Would Michael Jackson Have Wanted Such a Big Funeral?

As is the case with any news story that elbows all the others out of the way, the media coverage of Michael Jackson's death has begun to spawn a backlash. That's understandable, given how short our attention spans are, but to those dreading the wall-to-wall coverage of Jackson's memorial, I have a simple question: how are you not completely fascinated by this? What's so captivating about the fallout from Jackson's death isn't the minutiae of how he died, but rather the uncomfortable questions that arise from the most private moment of a most public person. What is the right way to celebrate a life that belonged to everyone? How does one ensure that both Michael's family, and the strangers who thought of him as family, get to bid him farewell in a respectful manner?

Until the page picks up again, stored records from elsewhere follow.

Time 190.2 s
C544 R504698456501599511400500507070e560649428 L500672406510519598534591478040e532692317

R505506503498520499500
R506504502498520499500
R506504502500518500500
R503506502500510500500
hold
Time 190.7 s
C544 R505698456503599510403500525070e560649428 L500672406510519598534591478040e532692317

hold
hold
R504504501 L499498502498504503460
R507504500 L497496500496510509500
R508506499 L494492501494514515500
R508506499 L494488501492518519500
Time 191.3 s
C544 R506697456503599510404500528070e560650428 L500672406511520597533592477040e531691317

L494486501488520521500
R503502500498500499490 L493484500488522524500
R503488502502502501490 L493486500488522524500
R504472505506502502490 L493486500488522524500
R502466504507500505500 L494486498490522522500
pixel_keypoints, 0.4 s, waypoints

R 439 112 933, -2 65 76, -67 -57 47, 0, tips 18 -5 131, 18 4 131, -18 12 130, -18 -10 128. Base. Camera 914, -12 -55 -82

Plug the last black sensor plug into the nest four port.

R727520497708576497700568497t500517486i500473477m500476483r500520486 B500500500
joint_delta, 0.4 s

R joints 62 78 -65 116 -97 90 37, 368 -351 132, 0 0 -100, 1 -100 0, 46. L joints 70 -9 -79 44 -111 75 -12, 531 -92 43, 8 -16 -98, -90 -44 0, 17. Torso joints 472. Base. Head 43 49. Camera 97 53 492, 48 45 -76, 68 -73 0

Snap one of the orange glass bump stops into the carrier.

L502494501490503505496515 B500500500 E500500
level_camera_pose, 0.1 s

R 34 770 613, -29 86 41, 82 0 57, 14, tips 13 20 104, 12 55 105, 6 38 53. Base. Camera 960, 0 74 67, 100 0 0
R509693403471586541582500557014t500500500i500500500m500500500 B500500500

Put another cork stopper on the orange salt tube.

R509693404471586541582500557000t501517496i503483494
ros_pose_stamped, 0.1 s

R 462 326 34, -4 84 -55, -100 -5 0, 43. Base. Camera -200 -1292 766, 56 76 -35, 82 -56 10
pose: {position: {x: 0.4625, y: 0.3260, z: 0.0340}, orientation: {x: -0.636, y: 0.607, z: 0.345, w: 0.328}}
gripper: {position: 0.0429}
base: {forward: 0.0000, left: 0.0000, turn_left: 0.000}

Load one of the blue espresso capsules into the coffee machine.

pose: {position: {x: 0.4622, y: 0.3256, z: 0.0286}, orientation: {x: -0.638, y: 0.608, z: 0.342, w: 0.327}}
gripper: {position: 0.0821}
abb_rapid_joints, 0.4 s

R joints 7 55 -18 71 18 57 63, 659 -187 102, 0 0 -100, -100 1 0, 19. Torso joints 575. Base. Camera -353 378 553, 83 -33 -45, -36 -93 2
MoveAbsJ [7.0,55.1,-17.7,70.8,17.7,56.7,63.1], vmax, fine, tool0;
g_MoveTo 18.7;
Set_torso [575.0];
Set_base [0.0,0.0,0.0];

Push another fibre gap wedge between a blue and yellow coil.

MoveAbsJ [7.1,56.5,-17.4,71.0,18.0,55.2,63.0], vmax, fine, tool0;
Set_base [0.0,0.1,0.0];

By day's end, we'll get alternate versions of the answers to these questions, but issues so fraught can never be addressed in a way that satisfies everyone. His funeral is a 17,500-person spectacle at the Staples Center in Los Angeles with a guest list that includes Jennifer Hudson, Mariah Carey, Stevie Wonder—and possibly a billion viewers worldwide. Obama's inauguration is so six months ago. The where-were-you-when moment of 2009, if not the aughts, is the day when the King of Pop lay in repose in a basketball arena.

The grandeur of the memorial is both fitting and tragic. What Michael's biggest fans and harshest critics seem to agree on is that whatever Michael became he became as a result of the constant scrutiny that began when he was a child and that will continue to stalk him long after his death. Whether or not he was addicted to painkillers is still being dissected, but it's clear that Michael was always addicted to a drug that was clearly no good for him: megafame. It almost feels like the right thing to do would be to give him the respite that eluded him when he was living. But funerals are for the living more than they are for the dead, and it's equally logical to magnify the attention to the end of what Socrates might have called the overexamined life. Fans, after all, feel like every album, every poster, every concert ticket and commemorative T shirt is like a share of stock they've bought, and when a celebrity dies, it's time to cash in.

This is what Michael would have probably wanted anyway. After all, we are talking about the guy who once floated a 30-foot golden statue of his likeness down the Thames to promote a record. He didn't do small, and he didn't do modest. But what's amazing about the tricky process of planning today's memorial is that anyone had to guess his wishes at all. His ex-wife, Lisa Marie Presley, has said in recent interviews that Michael mused that he might end up like her father, Elvis, who also died young of heart failure. If it's true that Michael was this aware of his mortality, why didn't he more explicitly lay out details for how he wanted his death and burial handled? It's the suddenness of Michael's death that caught everyone by surprise, and it seems he wasn't any more prepared for it than the rest of us. That's to be expected from a boy who never really grew up.